In the spring, UK and European business ministers announced plans to simplify financial reporting requirements by removing certain accounting requirements for micro companies. The plans included simplified rules for profit and loss account and balance sheet reporting for the smallest businesses. Although firms must still submit simplified balance sheets to Companies House, they will no longer need to file accounts.

Employment minister Ed Davey claimed the move would save 1.5m small British companies up to £300m a year, but the reform was not well received in the accountancy world. On AccountingWEB.co.uk, Steve Collings reviewed the government’s discussion paper ‘Simpler Reporting for the Smallest Businesses’ and argued that the majority of accountants were not in favour of the reforms.
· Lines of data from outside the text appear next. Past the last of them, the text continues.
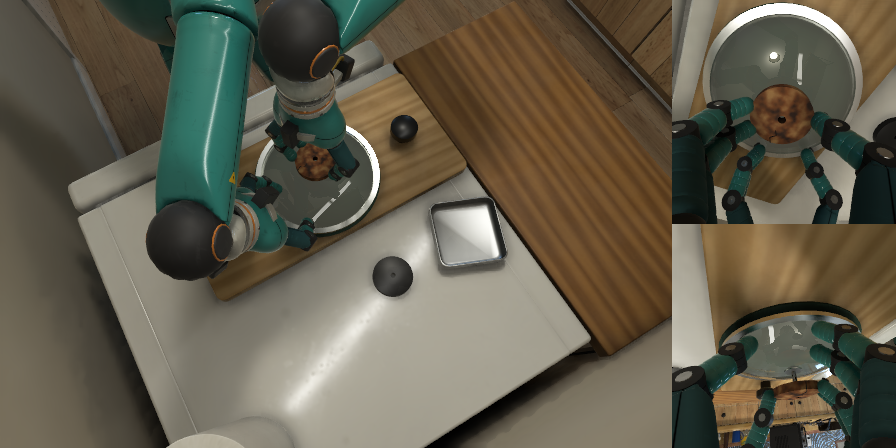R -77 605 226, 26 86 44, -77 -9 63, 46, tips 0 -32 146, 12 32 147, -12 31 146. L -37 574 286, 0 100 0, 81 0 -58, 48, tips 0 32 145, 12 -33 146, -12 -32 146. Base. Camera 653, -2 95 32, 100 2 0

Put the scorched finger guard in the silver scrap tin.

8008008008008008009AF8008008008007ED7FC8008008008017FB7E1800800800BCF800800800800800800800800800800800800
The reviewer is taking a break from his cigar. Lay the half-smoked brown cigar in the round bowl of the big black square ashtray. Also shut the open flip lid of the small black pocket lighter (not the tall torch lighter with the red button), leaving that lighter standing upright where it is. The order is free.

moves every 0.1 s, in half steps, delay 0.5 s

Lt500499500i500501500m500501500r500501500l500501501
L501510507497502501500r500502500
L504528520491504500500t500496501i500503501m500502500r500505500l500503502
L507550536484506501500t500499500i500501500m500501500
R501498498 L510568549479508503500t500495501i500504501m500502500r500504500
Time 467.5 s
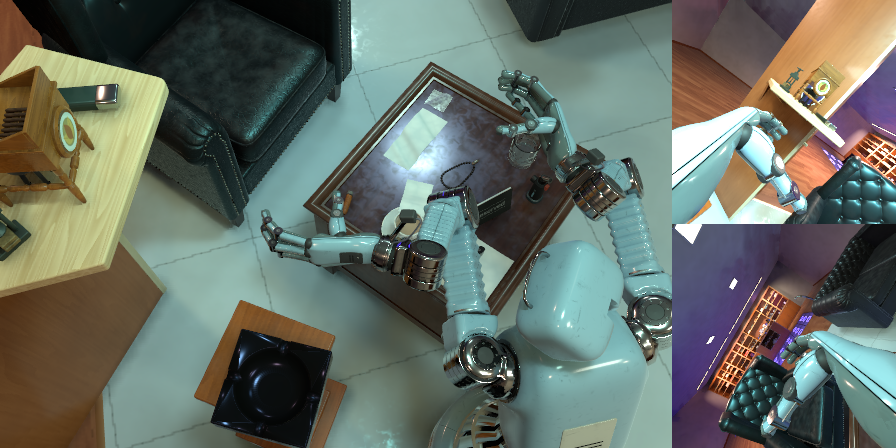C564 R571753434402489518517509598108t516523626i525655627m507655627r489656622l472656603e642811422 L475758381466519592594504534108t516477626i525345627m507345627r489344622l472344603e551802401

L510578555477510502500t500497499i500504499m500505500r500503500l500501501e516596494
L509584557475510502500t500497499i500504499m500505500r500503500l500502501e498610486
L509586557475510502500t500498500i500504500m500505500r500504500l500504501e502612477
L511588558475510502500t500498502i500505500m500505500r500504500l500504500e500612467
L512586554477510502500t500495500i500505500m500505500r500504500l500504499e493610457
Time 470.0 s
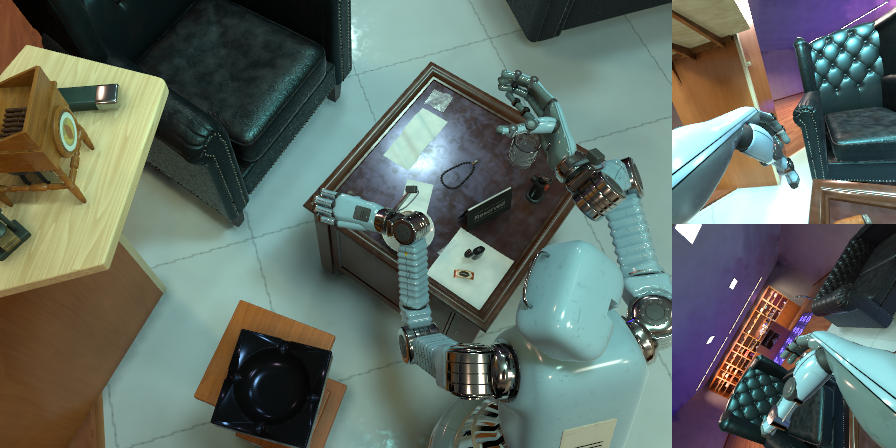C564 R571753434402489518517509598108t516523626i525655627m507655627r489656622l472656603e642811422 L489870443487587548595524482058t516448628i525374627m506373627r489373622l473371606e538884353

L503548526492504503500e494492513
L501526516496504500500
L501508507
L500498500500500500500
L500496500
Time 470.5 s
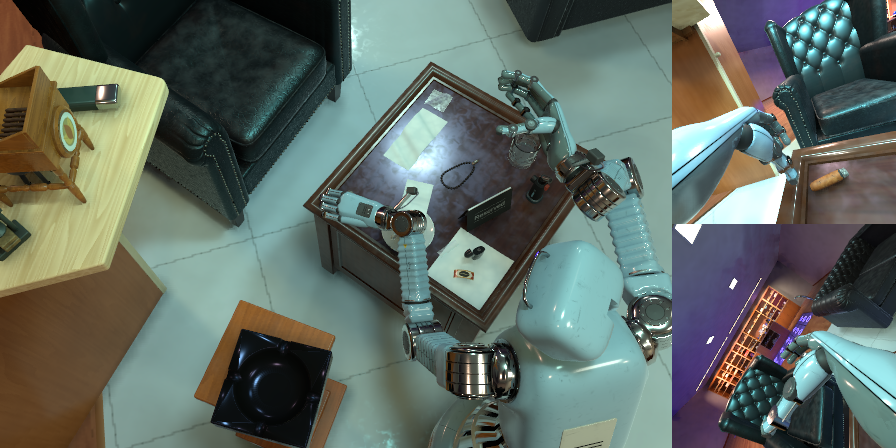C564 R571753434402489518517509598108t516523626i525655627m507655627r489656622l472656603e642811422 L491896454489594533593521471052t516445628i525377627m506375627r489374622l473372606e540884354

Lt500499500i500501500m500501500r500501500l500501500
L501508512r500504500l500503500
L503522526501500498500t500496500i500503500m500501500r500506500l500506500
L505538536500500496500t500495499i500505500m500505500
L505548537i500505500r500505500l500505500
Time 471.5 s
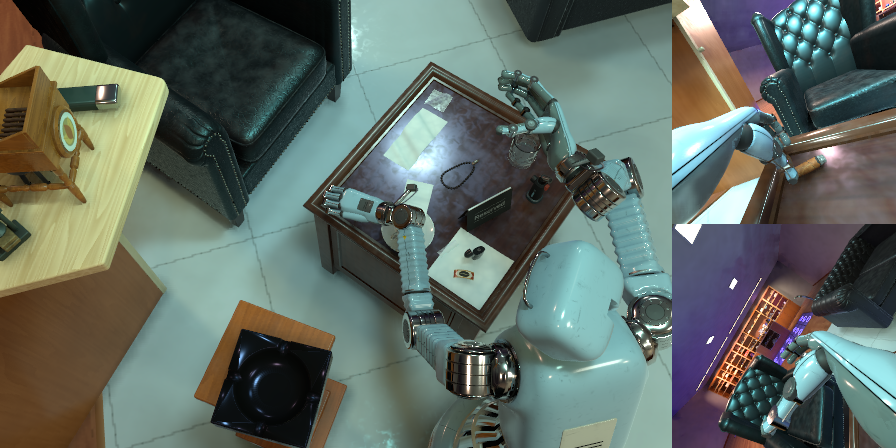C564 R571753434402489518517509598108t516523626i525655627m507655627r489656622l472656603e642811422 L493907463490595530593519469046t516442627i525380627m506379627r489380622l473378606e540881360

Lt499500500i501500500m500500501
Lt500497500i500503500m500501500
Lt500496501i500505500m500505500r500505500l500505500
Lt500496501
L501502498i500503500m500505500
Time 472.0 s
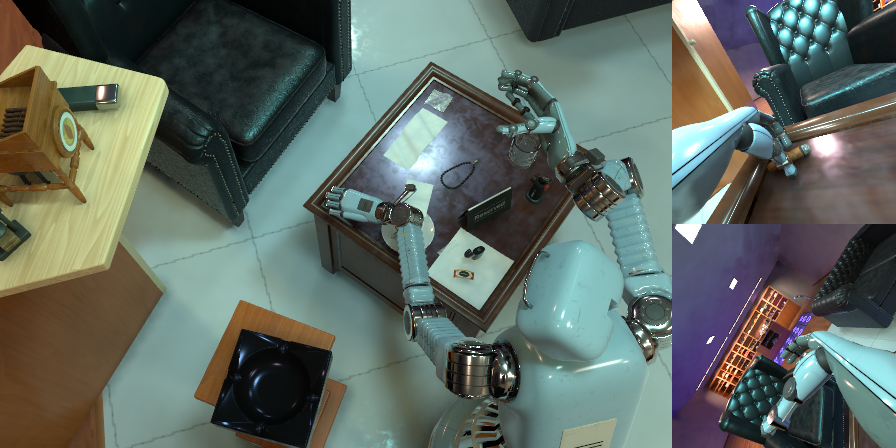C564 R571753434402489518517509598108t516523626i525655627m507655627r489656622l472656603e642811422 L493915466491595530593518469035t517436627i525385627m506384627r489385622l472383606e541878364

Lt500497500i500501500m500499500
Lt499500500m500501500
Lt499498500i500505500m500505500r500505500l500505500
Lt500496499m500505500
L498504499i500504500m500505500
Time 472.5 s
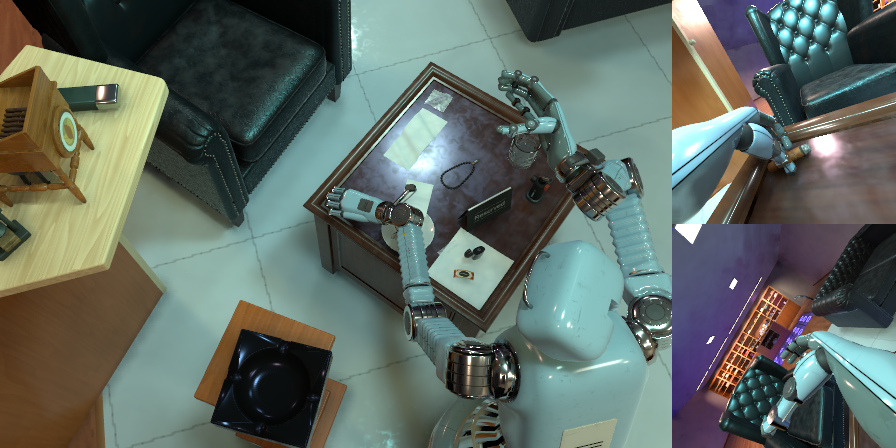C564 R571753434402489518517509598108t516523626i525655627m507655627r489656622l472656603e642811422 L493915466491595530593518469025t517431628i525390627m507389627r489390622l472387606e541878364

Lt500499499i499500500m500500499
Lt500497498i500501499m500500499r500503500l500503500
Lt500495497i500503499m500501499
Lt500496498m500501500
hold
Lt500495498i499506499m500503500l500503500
Audits could also be rarer after Vince Cable announced plans to take smaller companies out of the audit regime, which, he claimed would save 42,000 small firms up to £40m per year.

Tax simplification

In March, the Office of Tax Simplification (OTS) called on the Treasury to suspend IR35 or compel HMRC to make changes to its implementation until wider structural reform. However, Chancellor George Osborne announced in the Budget 2011 the government’s plan to keep IR35 as it is but to introduce changes to HMRC administration and create a new IR35 Forum. Simon Sweetman called the retention of IR35 a bluff that was detrimental to small businesses.
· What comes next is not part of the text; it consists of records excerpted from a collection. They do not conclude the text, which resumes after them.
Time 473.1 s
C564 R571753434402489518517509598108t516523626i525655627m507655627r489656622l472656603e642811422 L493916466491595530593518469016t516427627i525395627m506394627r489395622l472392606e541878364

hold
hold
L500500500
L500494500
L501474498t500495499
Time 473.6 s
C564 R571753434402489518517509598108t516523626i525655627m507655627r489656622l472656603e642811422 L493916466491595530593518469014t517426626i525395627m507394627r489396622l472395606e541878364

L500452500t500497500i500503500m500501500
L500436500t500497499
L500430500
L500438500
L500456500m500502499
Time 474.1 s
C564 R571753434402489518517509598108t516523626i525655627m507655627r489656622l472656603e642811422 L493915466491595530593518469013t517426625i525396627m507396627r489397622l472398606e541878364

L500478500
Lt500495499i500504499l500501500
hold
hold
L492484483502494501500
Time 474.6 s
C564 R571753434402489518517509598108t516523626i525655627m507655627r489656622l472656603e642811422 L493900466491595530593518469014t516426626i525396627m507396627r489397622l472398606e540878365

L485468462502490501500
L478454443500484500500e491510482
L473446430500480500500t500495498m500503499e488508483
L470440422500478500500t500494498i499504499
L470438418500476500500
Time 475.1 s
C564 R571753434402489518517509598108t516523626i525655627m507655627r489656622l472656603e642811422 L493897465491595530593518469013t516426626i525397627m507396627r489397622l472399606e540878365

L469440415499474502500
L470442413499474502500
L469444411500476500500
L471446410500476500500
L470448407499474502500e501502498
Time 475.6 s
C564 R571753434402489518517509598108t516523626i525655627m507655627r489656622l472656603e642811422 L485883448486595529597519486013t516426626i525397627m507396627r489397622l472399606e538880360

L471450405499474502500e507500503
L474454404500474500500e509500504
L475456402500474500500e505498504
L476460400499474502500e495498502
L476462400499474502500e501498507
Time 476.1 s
“So after all these years of Tory MPs fulminating about the iniquity of IR35, what do they do when they come to power? Nothing,” he huffed.

In the run up to the March Budget, the OTS, the IFS Mirlees review, business lobby groups and AccountingWEB members all urged the government to grasp the simplification nettle and merge income tax and National Insurance Contributions into one basic tax. In what we highlighted as a potential landmark moment in the 2011 Budget speech, Chancellor George Osborne said he would consult on the “options, stages and timing of reforms to integrate the operation of income tax and NICs”.

Throughout BusinessZone.co.uk's 10-year+ history, members have repeatedly called for an end to the unnecessary complexity and administrative burdens that the parallel employment tax regimes cause for businesses and their advisers. But this proved to be another area were early promises failed to bear fruit. By November, Treasury minister David Gauke was promising to transform “the customer experience of the personal tax system”, but refused to countenance the merger of income tax and NICs due to the sudden emergence of the contributory principle as a barrier to merger.

John Whiting, the policy director at the OTS, expressed his disappointment. “I don’t think anyone at the OTS thinks it’ll be a quick process, but if you had the one levy it would ‘solve’ IR35. If you don’t go whole hog, you’ll have to look at other devices,” he said.

HMRC and the government dashed business hopes in yet another area that had caused concern throughout the year. Whether businesses were ready or not, the Real Time Information system for PAYE would have to be introduced in 2013 to pave the way for the new universal credit, HMRC confirmed in November. “There is no flexibility in terms of the ultimate go-live date of RTI,” it said.

As has been the case for so many reform pledges in the past, the status quo proved once again its intractability to change. It is a depressing prospect, but the most likely outcome in the next 12 months will be further compromises and sacrifices to expediency as the tax simplification bandwagon gets bogged down in detail and further consultations on the consultations we've already had.